The last spin in the corporate blender in 1998 found Culligan International being purchased by U.S. Filter Company, which then sold months later to the French conglomerate, Vivendi. Culligan International tried to introduce a new form of franchise agreement. That agreement would have eliminated renewal rights, price and territory protections, the ability to transfer franchises to kids or key employees and generally devalued the businesses that dealers, and their families, had built for multiple generations. Just as bad from the dealers' perspective, Culligan's new owners took a much more liberal interpretation of their franchise rights and obligations in the agreements that were already in place and the manner in which dealers had been operating for many years. In response, CDANA appointed a six-member "Franchise Negotiation Team:" John Packard (Minneapolis, MN), C.R. Hall (Wichita, KS), Henry Strait (Beaumont, TX), Mike Hebert (Salinas, CA), Dennis Rupert (Hillsdale, MI) and Buzz Cooksey (Youngstown, OH). In turn, the Team hired Pete Singler, a NorthernCalifornia lawyer who represents businesses, particularly franchisees and trade associations, across the country.
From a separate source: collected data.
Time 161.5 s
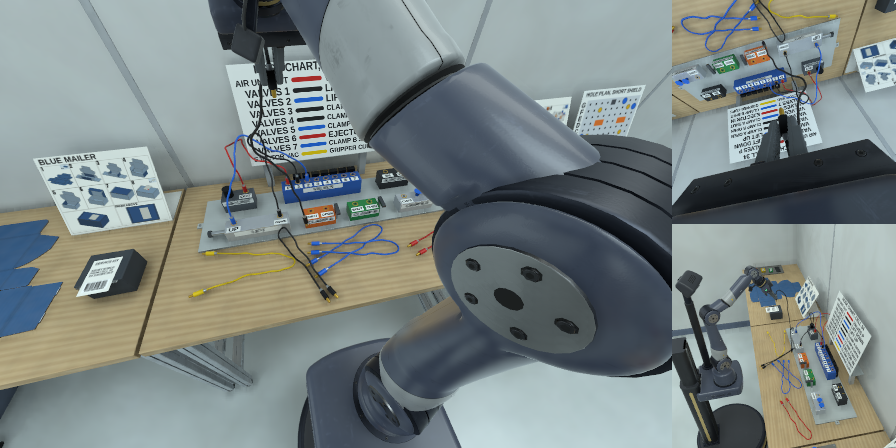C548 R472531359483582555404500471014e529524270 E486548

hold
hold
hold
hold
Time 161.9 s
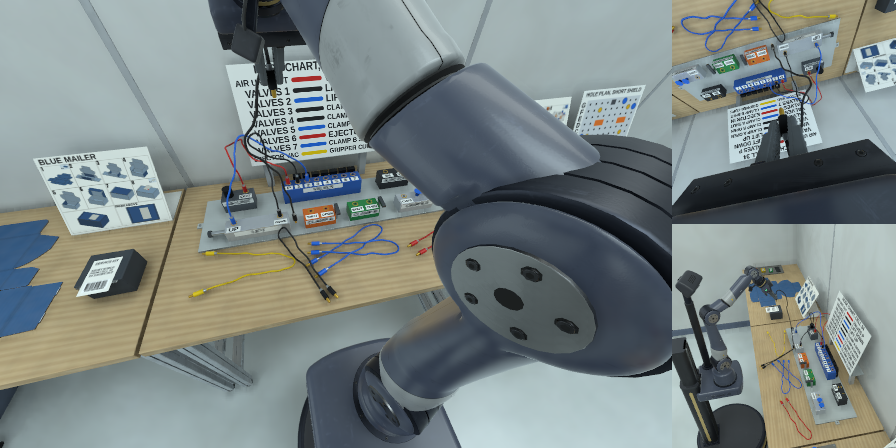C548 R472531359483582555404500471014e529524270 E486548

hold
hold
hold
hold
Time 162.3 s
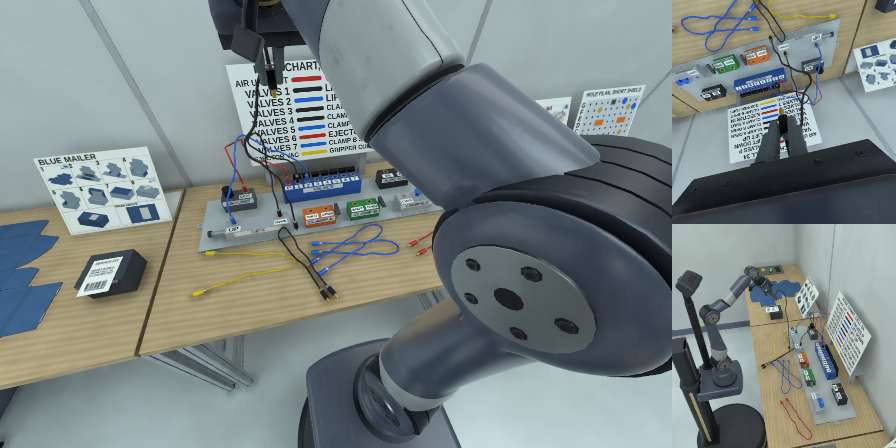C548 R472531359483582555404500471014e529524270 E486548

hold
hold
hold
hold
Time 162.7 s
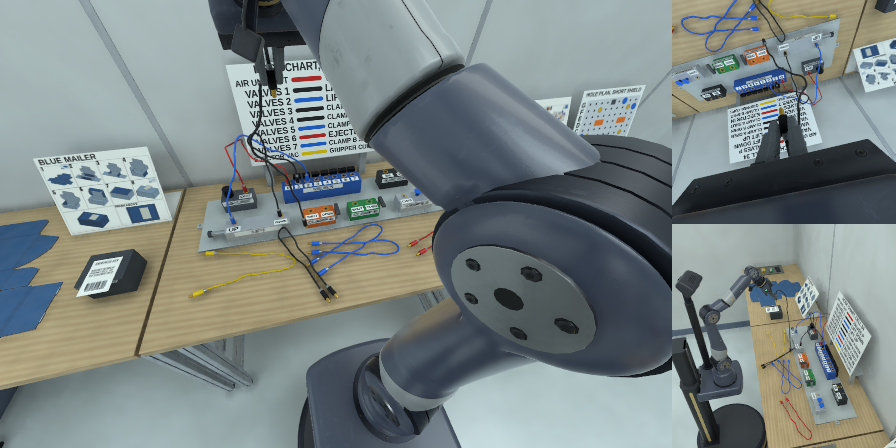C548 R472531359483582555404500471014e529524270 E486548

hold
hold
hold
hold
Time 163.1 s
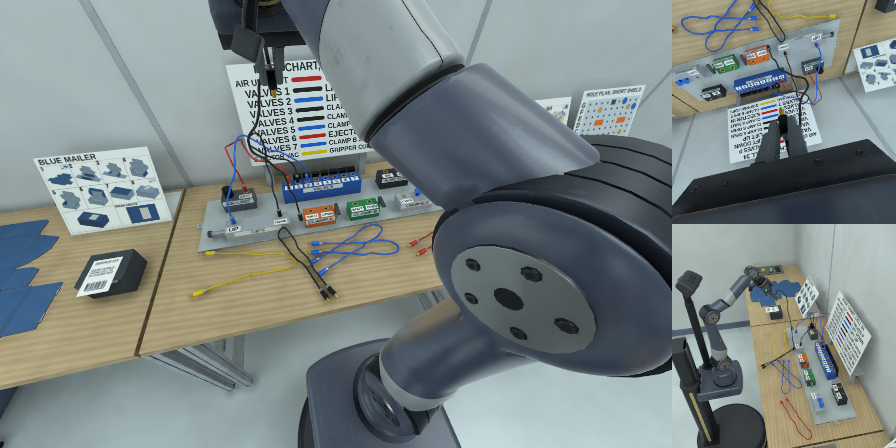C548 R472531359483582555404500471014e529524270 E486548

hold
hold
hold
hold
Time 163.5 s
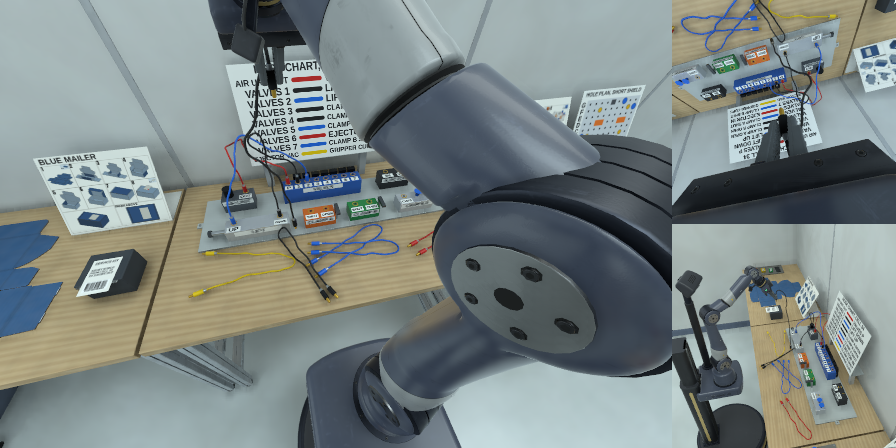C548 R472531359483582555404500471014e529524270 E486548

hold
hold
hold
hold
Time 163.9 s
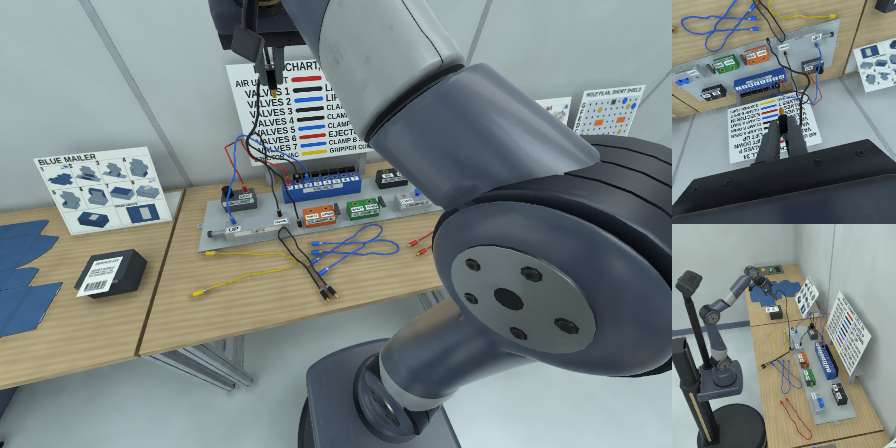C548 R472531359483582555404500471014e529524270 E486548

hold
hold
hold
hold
Singler had a three-tiered strategy: 1) Exert enough pressure to stop Culligan/US Filter from imposing the proposed franchise that would strip dealers of basically all of the rights they historically enjoyed, and devalue their businesses; 2) Propose alternatives to better align interests and serve as a "win-win" platform for both the dealers and Culligan International; 3) Continually communicate with, and increase, the unity of the CDANA group so they could maximize their influence and effectiveness in the negotiations. For the next four years, CDANA attempted to negotiate terms for a new franchise agreement with Culligan. "This was probably the most frustrating thing I ever experienced," notes Henry Strait who owns a single Culligan Dealership in Beaumont, Texas, which he took over from his father: "We thought we had a deal, would write up notes, shake hands with the President and Vice President of the Company, and then weeks later, get a document back from their lawyers that looked nothing like the agreement we thought we had." Singler explained that the root of the problems stemmed from the company and its dealers seemingly heading in two different directions. The previous agreements only allowed for royalties on a few select areas of the dealers' business. For the most part, Culligan's revenues were based on the sales of equipment. Dealers, on the other hand, derived a majority of revenues from rental and service contracts. The factory did not share in any of these revenues, and did little to support the mainstay of the dealers' businesses.
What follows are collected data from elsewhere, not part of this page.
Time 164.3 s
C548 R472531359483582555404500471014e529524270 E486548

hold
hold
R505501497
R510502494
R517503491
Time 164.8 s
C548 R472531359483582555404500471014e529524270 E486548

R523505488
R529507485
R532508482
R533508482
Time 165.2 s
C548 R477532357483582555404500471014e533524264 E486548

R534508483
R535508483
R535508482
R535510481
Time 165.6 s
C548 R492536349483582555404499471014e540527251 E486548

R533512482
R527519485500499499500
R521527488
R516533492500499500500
CDANA and Culligan management remained at an impasse. Frustrations built on both sides of the table. Culligan International dubbed the Franchise Team, "the CDANA Six," an allusion to the infamous anti-establishment group of the '60s - The "Chicago Seven." CDANA ultimately filed a lawsuit, asking a court to intervene and interpret current franchise rights and remedies.
Meanwhile, Vivendi had embarked on an ill-fated venture away from its core business of water and environmental services, into entertainment and mass media. A few years (and fourteen billion dollars in debt and multiple indictments for Vivendi's top officers) later, Culligan International Company was again on the auction block. This time around, CDANA and its over 400 dealer members, were not going to sit on the sidelines.
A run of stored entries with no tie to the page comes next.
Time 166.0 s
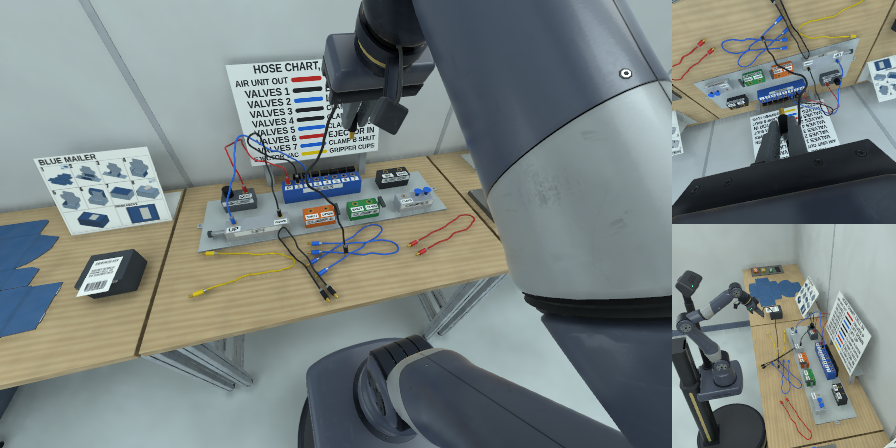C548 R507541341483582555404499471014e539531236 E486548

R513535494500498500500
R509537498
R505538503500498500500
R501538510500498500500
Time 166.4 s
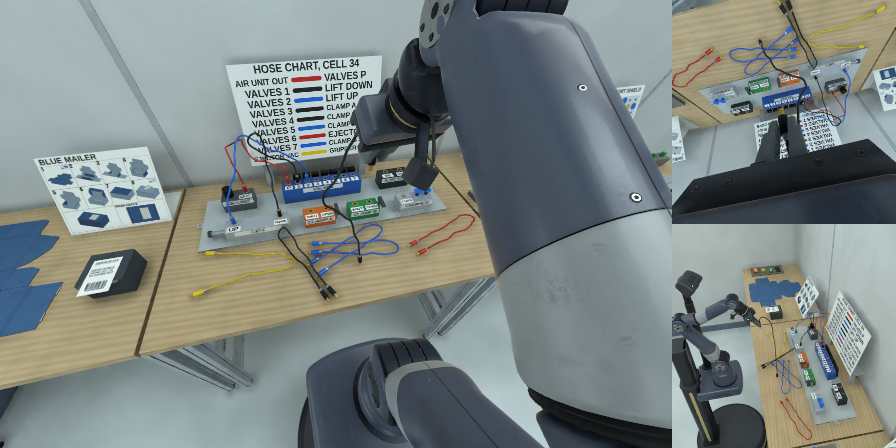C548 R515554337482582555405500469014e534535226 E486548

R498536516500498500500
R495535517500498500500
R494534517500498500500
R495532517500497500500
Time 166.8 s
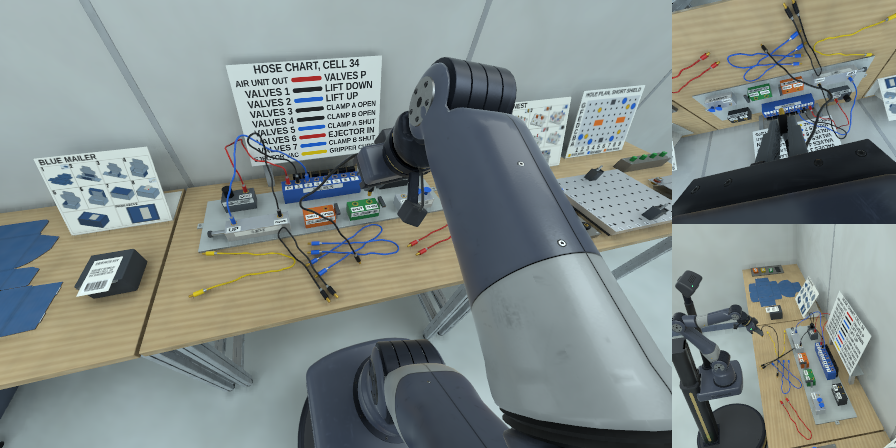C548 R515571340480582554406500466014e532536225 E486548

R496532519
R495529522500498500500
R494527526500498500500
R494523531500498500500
"Because of the long history dealers shared and the multiple sales of the company, the support for CDANA was incredible," Singler comments. "Never before did I have such a supportive and tight knit group with which to work. They were so strong, I believed we could actually step up and be a potential bidder for the Company when it came on the market again."
Given Vivendi's problems, wholesale divestitures were inevitable. Singler called a meeting of CDANA's Board and several key dealers from around the country. After acouple of hours, they agreed to form a company to independently pursue a purchase of, or partnership to buy, Culligan. One of the reasons - Singler agreed to do it for free. He asked only that the dealers reimburse his travel expenses -- and if the dealers ended up owning some or all of Culligan's equity, that they pay him whatever they thought was fair. Why did he do it? "Over the previous four-plus years, I had become friends with the dealers (and Singler comments he does not use that term lightly). I had faith in them and knew they would see this thing through. I also had faith that they would take care of me if I came through for them."
Singler is a University of Pennsylvania Law School graduate, and also attended classes at the Wharton school, where he developed a number of friendships and contacts that came in very handy. He began contacting Private Equity funds and investment bankers to explain the dealers' situation, concerns, and the investment potential if a better relationship could be forged. In the last 14 times the company had been purchased, no buyer ever contacted a dealer to find out what they knew and/or thought about the company and its potential. This was despite the fact that the dealers represented approximately $1 billion in annual revenues, while Culligan International only generated about $650 million. The dealers were, on the whole, bigger, more profitable, had increasing sales and better operations. Singler was committed to making sure they were not taken for granted or treated as an afterthought for a fifteenth time.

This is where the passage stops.